You Only Cache Once: Decoder-Decoder Architectures for Language Models (2405.05254v2)

Published 8 May 2024 in cs.CL

Abstract: We introduce a decoder-decoder architecture, YOCO, for LLMs, which only caches key-value pairs once. It consists of two components, i.e., a cross-decoder stacked upon a self-decoder. The self-decoder efficiently encodes global key-value (KV) caches that are reused by the cross-decoder via cross-attention. The overall model behaves like a decoder-only Transformer, although YOCO only caches once. The design substantially reduces GPU memory demands, yet retains global attention capability. Additionally, the computation flow enables prefilling to early exit without changing the final output, thereby significantly speeding up the prefill stage. Experimental results demonstrate that YOCO achieves favorable performance compared to Transformer in various settings of scaling up model size and number of training tokens. We also extend YOCO to 1M context length with near-perfect needle retrieval accuracy. The profiling results show that YOCO improves inference memory, prefill latency, and throughput by orders of magnitude across context lengths and model sizes. Code is available at https://aka.ms/YOCO.

PDF HTML Abstract

Exploring YOCO: A Novel Approach to Efficient LLMing

Introduction to YOCO

The quest for creating more efficient and powerful LLMs has led to significant architectural innovations over the last few years. Among these, YOCO (You Only Cache Once) introduces a distinctive twist on managing memory usage and processing speed for LLMs. YOCO employs a decoder-decoder architecture which crucially caches key-value (KV) pairs just once, contrary to traditional approaches where caching is repeatedly done across several layers.

Architecture of YOCO

YOCO splits its architecture into two main components: the self-decoder and the cross-decoder:

Self-decoder: This part is responsible for initially processing the input sequence to produce KV caches. This is done through efficient self-attention mechanisms that are designed to be light on memory, helping alleviate the intense demand large models typically place on hardware.
Cross-decoder: Following the self-decoder, the cross-decoder then utilizes these pre-computed KV pairs to continue processing the sequence. By reusing the cached pairs, it avoids the redundant recomputation commonly seen in other models.

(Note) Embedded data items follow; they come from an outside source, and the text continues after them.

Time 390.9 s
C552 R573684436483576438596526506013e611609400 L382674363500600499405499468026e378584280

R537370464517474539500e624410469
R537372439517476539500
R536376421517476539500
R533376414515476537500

This split not only promotes efficiency but mimics the behavior of decoder-only models which are advantageous for tasks like autoregressive generation by maintaining a natural flow for generating output progressively.

Efficiency Gains

The innovative structure of YOCO allows it to boost efficiency across several fronts:

Memory Usage: The memory required for storing KV pairs is significantly reduced as these pairs are cached just once and shared across the decoders. This clever design cuts down the GPU memory requirements approximately by a factor correlating with the number of layers in the model.
Prefilling Speed: For long inputs, YOCO’s architecture enables a form of 'early exit' during prefilling, which drastically reduces the time taken to process initial tokens before generating output tokens. For instance, on a context length of 512K tokens, YOCO trimmed the prefill latency from 180 seconds to below 6 seconds compared to traditional Transformer models optimized with Flash-Decoding and kernel fusion.
Throughput and Serving Capacity: With reduced memory and quicker prefill times, YOCO can handle larger batch sizes and longer token sequences, ultimately improving throughput and the model's capacity to serve more tokens simultaneously.

Empirical Performance

When tested, YOCO demonstrated robust performance, holding up well against existing Transformer benchmarks. It showed capability in scaling with increased model sizes, training tokens, and was notably extended to handle up to 1 million token contexts with near-perfect needle retrieval accuracy—a challenging feat for many current models.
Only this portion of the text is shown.